I love to bake. I mean bake anything. There is just something so satisfying about the whole process.  I did make sourdough bread last weekend, but to be honest, it was a bit crap, however, that will not put me off, and I will keep going until I get it right.  The instructions for the proving overnight in the fridge was good, but the dough collapsed when I was putting it onto the baking sheet.  The other loaf stuck to the banneton as I had used flour rather than rice flour, so that was crap too.  The other thing I had problems with was the heat in the oven.

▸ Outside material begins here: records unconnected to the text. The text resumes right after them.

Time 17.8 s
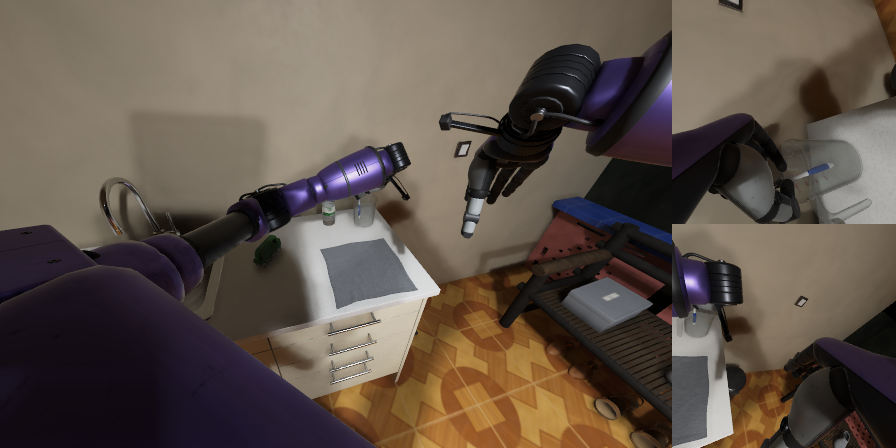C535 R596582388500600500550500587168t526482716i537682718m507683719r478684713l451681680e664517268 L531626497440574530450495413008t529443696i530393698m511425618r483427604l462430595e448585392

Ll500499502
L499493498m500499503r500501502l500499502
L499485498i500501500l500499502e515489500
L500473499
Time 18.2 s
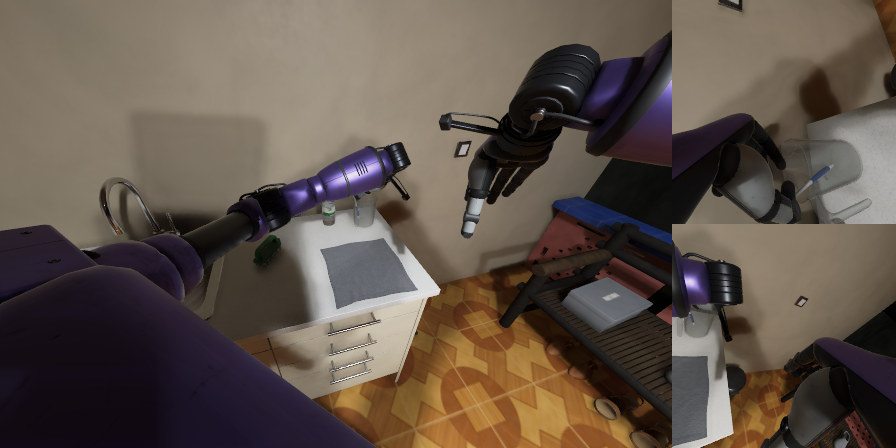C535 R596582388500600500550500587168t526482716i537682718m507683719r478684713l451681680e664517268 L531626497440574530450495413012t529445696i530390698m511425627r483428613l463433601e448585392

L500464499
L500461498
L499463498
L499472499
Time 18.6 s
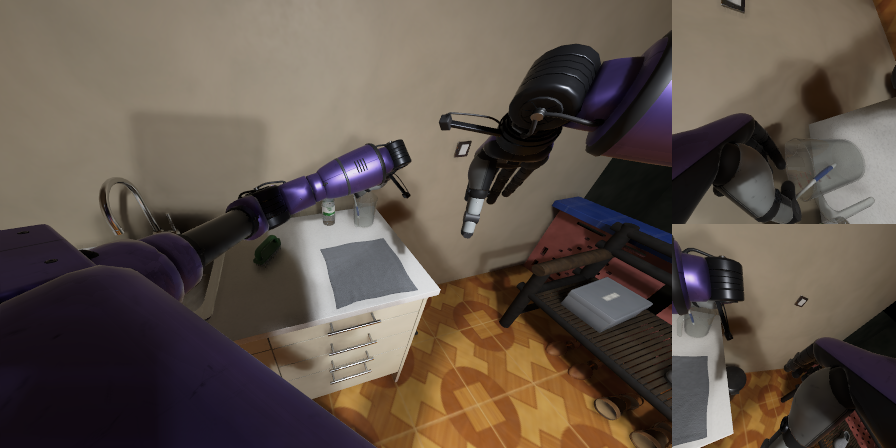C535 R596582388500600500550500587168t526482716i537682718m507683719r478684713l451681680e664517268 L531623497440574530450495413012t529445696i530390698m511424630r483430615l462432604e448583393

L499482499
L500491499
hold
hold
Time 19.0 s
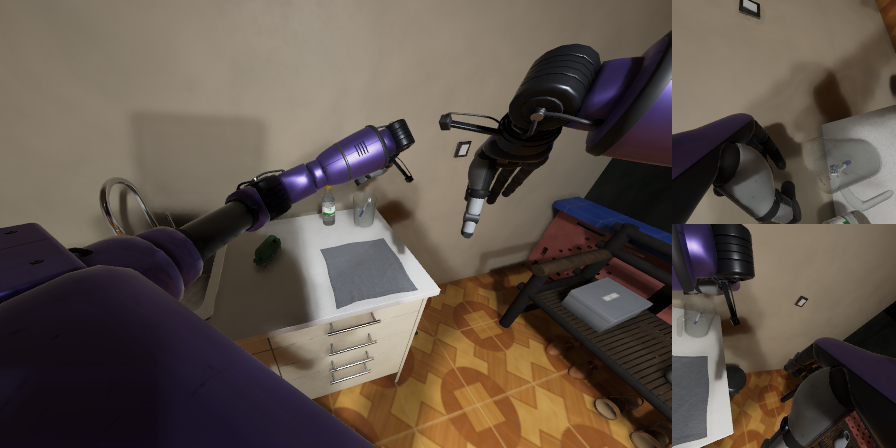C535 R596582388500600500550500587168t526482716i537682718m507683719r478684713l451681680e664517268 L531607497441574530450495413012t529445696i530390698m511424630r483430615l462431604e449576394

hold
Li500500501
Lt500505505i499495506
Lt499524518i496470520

The instructions said for 500f which is mega hot, and as I was cooking it on a stone dish it just seemed to sear and the crust was tough, so tough it could be in the marines.  It was supposed to bake for 20 minutes at 500f then 30 minutes at 450f, again, mega hot.  I have never cooked any bread at this temperature so it would happen that it was cooked on the outside and slightly doughy on the inside.  Not a bad crumb though.  It also didn’t taste like sourdough does, so I think that was the fault of the leaven as it had not bubbled and matured enough.  So now I know or think I know what went wrong I will try again.  I may do a variation too so that I know I can control rather than using the heat of the sun.

First go at Sourdough Bread

As mentioned, I love to bake, so here are some photos of my other bakes, successful bakes too LOL

Strawberry Shortcake with Strawberry Coulis
Strawberry Tarts (Pate Sablee) with Chantilly Cream and Passion Fruit
Brioche
Irish Wheaten Bread (Soda)

Baking – Soda Farls

My Hubby is Irish, so many many years ago I learned how to make proper Irish Soda Bread, Wheaten Bread & Soda Farls.  Since winter is well and truly on its way, and it is lashing with rain outside I thought I would make us some.  I thought I would share my recipe and do a show and tell.

Ingredients

  • 250g Plain Flour
  • 1 teaspoon of Baking Soda
  • ½ teaspoon of salt (I use sea salt)
  • 250ml Buttermilk

 

Place all dry ingredients into a bowl and mix.

Make a well and add the buttermilk, although do not add it all as you can keep adding whilst mixing rather than make it too wet.

Mix and knead the dough on a floured surface, but be gentle, you really only want to knead it into shape.  Slice a cross into the top with a sharp knife that has been floured.

Pop the farl onto a hot griddle pan, or if you only have a frying pan, that will work nicely, but again, be gentle, don’t go in at too high a temperature or you will end up with a crispy dough ball.  I use a tepanyaki grill plate to make mine and have the temperature about 150c.

Partway through cooking flip it over and cook the other side.

Again flip it over, and tap the base to see if it is cooking, it should make a hollow sound, and if not carry on cooking.

As you can see the farl has split where the score marks were and have browned nicely.  Finally, when you are happy with it, wrap it in a tea cloth and set aside, this will ensure that it finishes off cooking and traps moisture, and makes it chewy, and brings out the subtle soda taste.  I used to use a proper Irish Linnen tea cloth, but alas it bit the dust some time ago.

It should take about 20 minutes to cook through.

Once it has cooled split it into four, then slice through the side horizontally, so you end up with 8 quarters if you cut it all at once.  Toast and enjoy with lashings of butter and a slice of mature cheese like cheddar.  Also delicious with bacon and egg.